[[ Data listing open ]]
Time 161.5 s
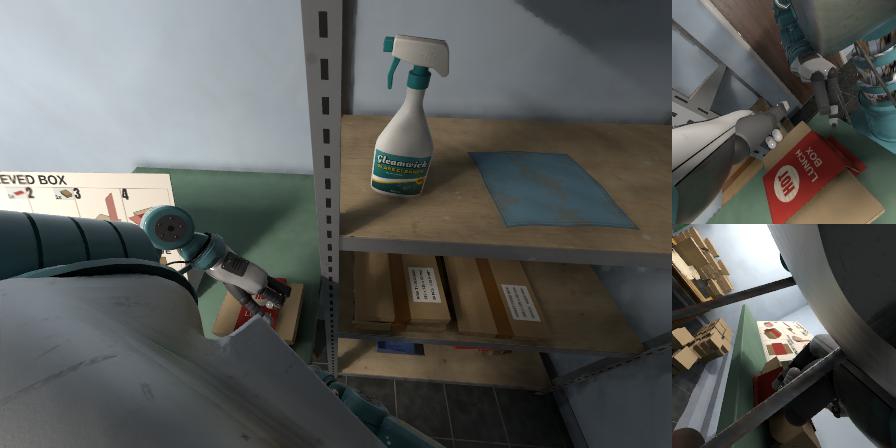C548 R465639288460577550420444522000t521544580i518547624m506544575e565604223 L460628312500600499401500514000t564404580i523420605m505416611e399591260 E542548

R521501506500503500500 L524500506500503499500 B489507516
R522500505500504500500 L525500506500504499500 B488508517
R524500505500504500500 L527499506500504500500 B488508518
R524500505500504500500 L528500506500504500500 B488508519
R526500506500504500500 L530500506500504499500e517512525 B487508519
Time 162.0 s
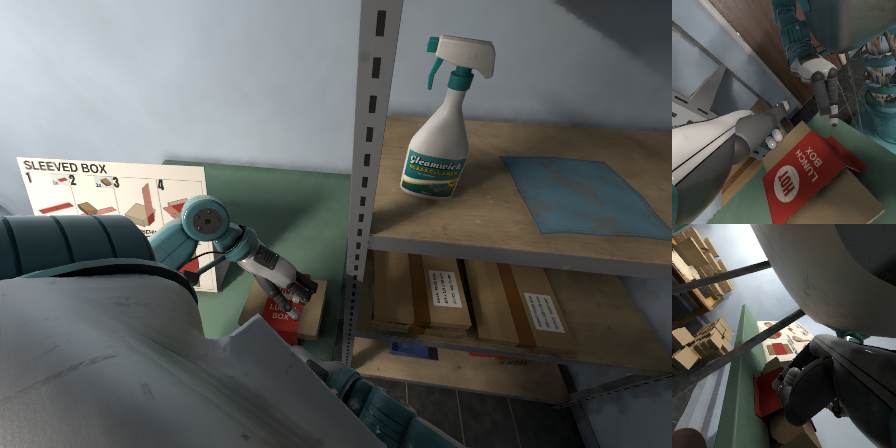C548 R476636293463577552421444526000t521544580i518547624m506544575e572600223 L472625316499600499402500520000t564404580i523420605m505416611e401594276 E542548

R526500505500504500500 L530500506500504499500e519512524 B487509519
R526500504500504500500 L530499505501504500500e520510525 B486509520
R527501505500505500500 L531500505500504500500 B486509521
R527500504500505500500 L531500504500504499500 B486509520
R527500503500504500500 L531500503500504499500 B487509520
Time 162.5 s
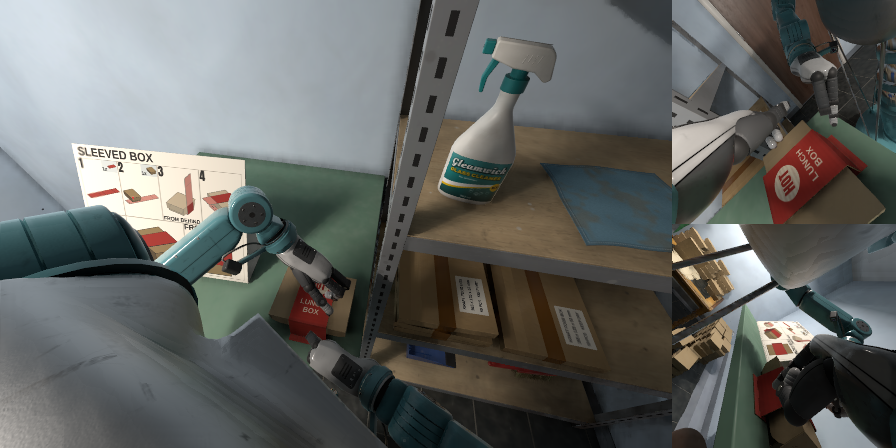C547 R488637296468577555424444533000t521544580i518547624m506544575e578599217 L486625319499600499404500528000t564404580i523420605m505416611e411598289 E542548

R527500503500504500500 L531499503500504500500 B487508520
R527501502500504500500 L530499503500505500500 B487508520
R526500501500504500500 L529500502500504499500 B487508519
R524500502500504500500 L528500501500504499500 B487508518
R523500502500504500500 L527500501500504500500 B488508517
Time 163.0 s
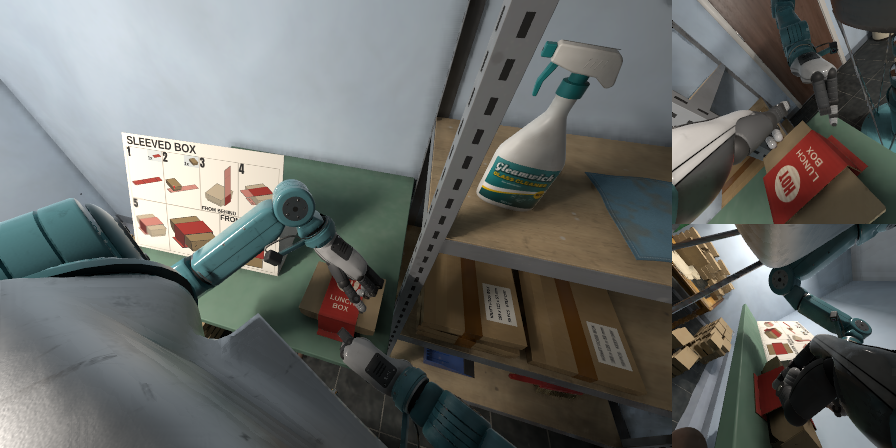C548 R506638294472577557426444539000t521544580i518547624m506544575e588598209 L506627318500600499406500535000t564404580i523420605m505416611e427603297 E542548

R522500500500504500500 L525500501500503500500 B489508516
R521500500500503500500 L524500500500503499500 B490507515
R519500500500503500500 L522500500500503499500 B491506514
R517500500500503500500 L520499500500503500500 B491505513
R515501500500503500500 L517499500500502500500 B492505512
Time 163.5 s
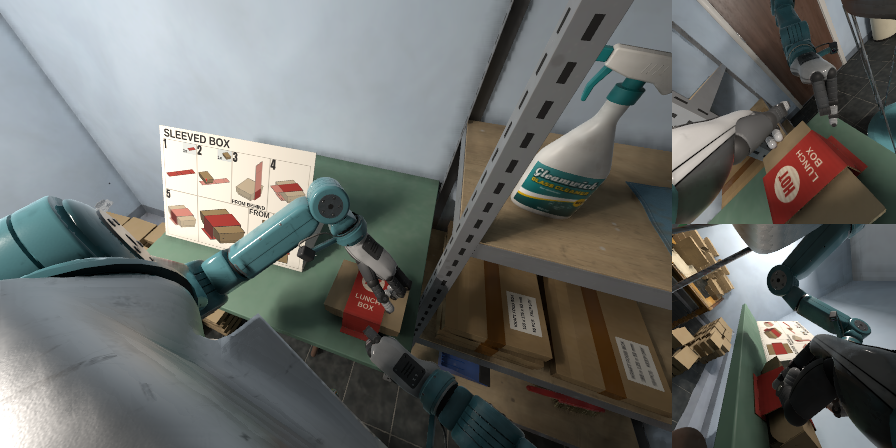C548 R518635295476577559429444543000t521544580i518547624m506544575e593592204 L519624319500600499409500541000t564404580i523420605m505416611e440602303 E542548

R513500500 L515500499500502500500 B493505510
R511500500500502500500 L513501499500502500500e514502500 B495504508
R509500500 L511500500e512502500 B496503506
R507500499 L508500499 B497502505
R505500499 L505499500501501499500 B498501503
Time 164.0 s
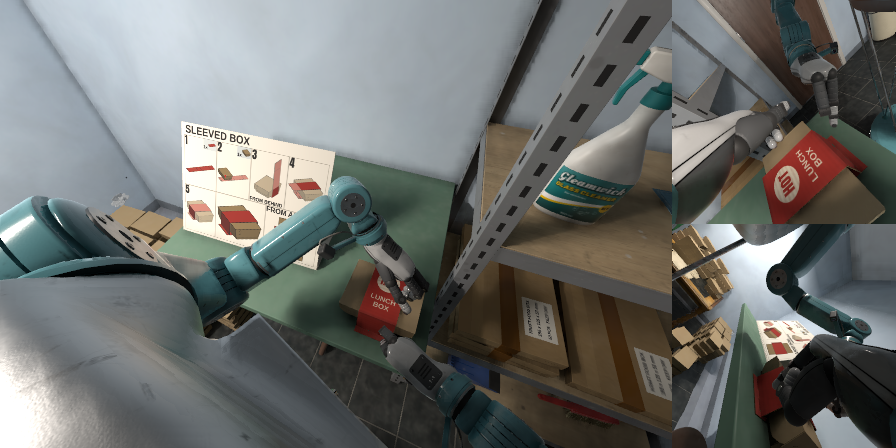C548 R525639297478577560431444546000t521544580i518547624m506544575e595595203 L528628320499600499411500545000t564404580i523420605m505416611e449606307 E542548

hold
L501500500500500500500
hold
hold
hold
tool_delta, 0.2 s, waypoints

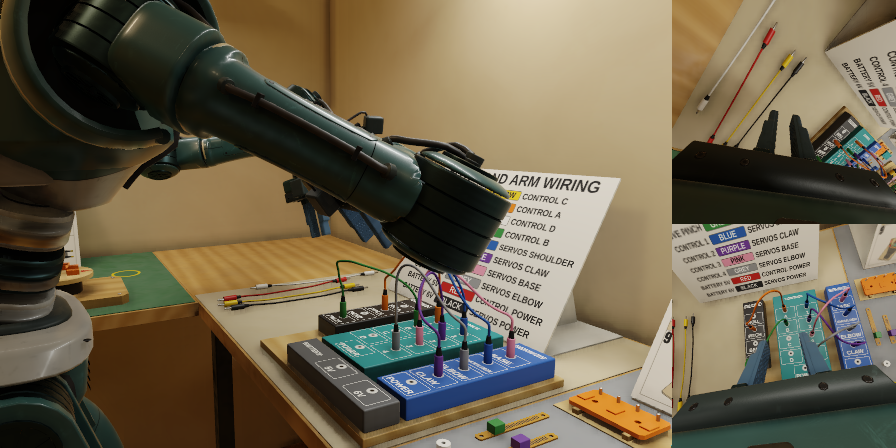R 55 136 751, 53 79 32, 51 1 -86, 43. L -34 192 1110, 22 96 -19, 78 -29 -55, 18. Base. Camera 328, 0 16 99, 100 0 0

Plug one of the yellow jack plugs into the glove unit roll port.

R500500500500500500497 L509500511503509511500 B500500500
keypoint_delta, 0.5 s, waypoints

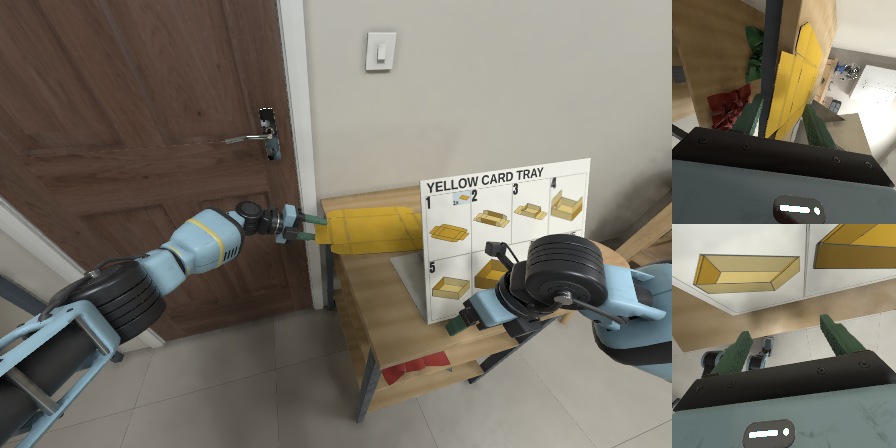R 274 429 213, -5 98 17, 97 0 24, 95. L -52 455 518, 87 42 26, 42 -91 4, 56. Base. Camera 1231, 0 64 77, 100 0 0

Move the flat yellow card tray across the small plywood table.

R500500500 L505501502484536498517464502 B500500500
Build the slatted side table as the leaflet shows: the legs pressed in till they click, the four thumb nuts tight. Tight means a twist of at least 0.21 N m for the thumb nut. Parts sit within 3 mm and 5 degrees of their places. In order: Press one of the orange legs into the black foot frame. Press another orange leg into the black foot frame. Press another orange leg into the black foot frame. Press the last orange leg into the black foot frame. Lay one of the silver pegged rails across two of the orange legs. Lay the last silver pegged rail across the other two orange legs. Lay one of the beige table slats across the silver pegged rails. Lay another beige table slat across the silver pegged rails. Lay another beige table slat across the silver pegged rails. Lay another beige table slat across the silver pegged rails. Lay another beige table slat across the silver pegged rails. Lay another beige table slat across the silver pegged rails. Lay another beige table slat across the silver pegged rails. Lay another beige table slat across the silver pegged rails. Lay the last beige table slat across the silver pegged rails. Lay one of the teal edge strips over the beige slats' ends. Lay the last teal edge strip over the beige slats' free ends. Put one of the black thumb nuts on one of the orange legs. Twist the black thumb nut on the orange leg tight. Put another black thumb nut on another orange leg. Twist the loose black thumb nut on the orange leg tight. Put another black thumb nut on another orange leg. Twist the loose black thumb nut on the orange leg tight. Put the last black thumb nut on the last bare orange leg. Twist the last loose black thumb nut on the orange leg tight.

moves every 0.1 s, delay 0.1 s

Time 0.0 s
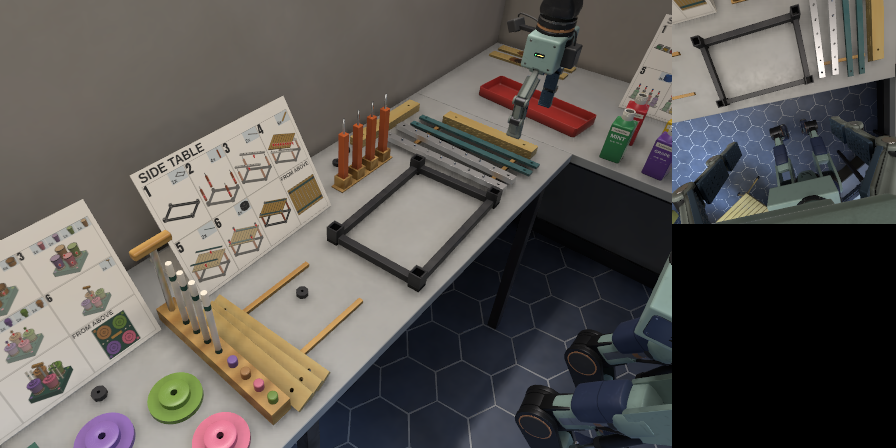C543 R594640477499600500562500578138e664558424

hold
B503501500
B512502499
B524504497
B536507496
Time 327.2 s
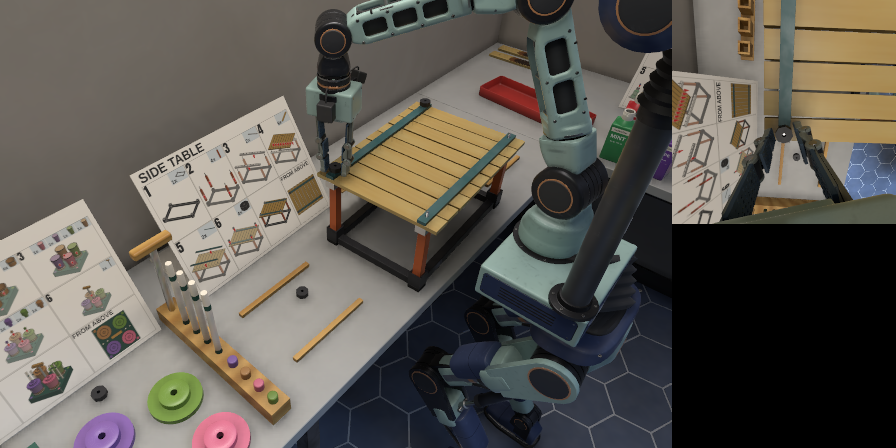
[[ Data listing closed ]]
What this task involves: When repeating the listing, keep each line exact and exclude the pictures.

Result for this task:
Time 161.5 s
C548 R465639288460577550420444522000t521544580i518547624m506544575e565604223 L460628312500600499401500514000t564404580i523420605m505416611e399591260 E542548

R521501506500503500500 L524500506500503499500 B489507516
R522500505500504500500 L525500506500504499500 B488508517
R524500505500504500500 L527499506500504500500 B488508518
R524500505500504500500 L528500506500504500500 B488508519
R526500506500504500500 L530500506500504499500e517512525 B487508519
Time 162.0 s
C548 R476636293463577552421444526000t521544580i518547624m506544575e572600223 L472625316499600499402500520000t564404580i523420605m505416611e401594276 E542548

R526500505500504500500 L530500506500504499500e519512524 B487509519
R526500504500504500500 L530499505501504500500e520510525 B486509520
R527501505500505500500 L531500505500504500500 B486509521
R527500504500505500500 L531500504500504499500 B486509520
R527500503500504500500 L531500503500504499500 B487509520
Time 162.5 s
C547 R488637296468577555424444533000t521544580i518547624m506544575e578599217 L486625319499600499404500528000t564404580i523420605m505416611e411598289 E542548

R527500503500504500500 L531499503500504500500 B487508520
R527501502500504500500 L530499503500505500500 B487508520
R526500501500504500500 L529500502500504499500 B487508519
R524500502500504500500 L528500501500504499500 B487508518
R523500502500504500500 L527500501500504500500 B488508517
Time 163.0 s
C548 R506638294472577557426444539000t521544580i518547624m506544575e588598209 L506627318500600499406500535000t564404580i523420605m505416611e427603297 E542548

R522500500500504500500 L525500501500503500500 B489508516
R521500500500503500500 L524500500500503499500 B490507515
R519500500500503500500 L522500500500503499500 B491506514
R517500500500503500500 L520499500500503500500 B491505513
R515501500500503500500 L517499500500502500500 B492505512
Time 163.5 s
C548 R518635295476577559429444543000t521544580i518547624m506544575e593592204 L519624319500600499409500541000t564404580i523420605m505416611e440602303 E542548

R513500500 L515500499500502500500 B493505510
R511500500500502500500 L513501499500502500500e514502500 B495504508
R509500500 L511500500e512502500 B496503506
R507500499 L508500499 B497502505
R505500499 L505499500501501499500 B498501503
Time 164.0 s
C548 R525639297478577560431444546000t521544580i518547624m506544575e595595203 L528628320499600499411500545000t564404580i523420605m505416611e449606307 E542548

hold
L501500500500500500500
hold
hold
hold
tool_delta, 0.2 s, waypoints

R 55 136 751, 53 79 32, 51 1 -86, 43. L -34 192 1110, 22 96 -19, 78 -29 -55, 18. Base. Camera 328, 0 16 99, 100 0 0

Plug one of the yellow jack plugs into the glove unit roll port.

R500500500500500500497 L509500511503509511500 B500500500
keypoint_delta, 0.5 s, waypoints

R 274 429 213, -5 98 17, 97 0 24, 95. L -52 455 518, 87 42 26, 42 -91 4, 56. Base. Camera 1231, 0 64 77, 100 0 0

Move the flat yellow card tray across the small plywood table.

R500500500 L505501502484536498517464502 B500500500
Build the slatted side table as the leaflet shows: the legs pressed in till they click, the four thumb nuts tight. Tight means a twist of at least 0.21 N m for the thumb nut. Parts sit within 3 mm and 5 degrees of their places. In order: Press one of the orange legs into the black foot frame. Press another orange leg into the black foot frame. Press another orange leg into the black foot frame. Press the last orange leg into the black foot frame. Lay one of the silver pegged rails across two of the orange legs. Lay the last silver pegged rail across the other two orange legs. Lay one of the beige table slats across the silver pegged rails. Lay another beige table slat across the silver pegged rails. Lay another beige table slat across the silver pegged rails. Lay another beige table slat across the silver pegged rails. Lay another beige table slat across the silver pegged rails. Lay another beige table slat across the silver pegged rails. Lay another beige table slat across the silver pegged rails. Lay another beige table slat across the silver pegged rails. Lay the last beige table slat across the silver pegged rails. Lay one of the teal edge strips over the beige slats' ends. Lay the last teal edge strip over the beige slats' free ends. Put one of the black thumb nuts on one of the orange legs. Twist the black thumb nut on the orange leg tight. Put another black thumb nut on another orange leg. Twist the loose black thumb nut on the orange leg tight. Put another black thumb nut on another orange leg. Twist the loose black thumb nut on the orange leg tight. Put the last black thumb nut on the last bare orange leg. Twist the last loose black thumb nut on the orange leg tight.

moves every 0.1 s, delay 0.1 s

Time 0.0 s
C543 R594640477499600500562500578138e664558424

hold
B503501500
B512502499
B524504497
B536507496
Time 327.2 s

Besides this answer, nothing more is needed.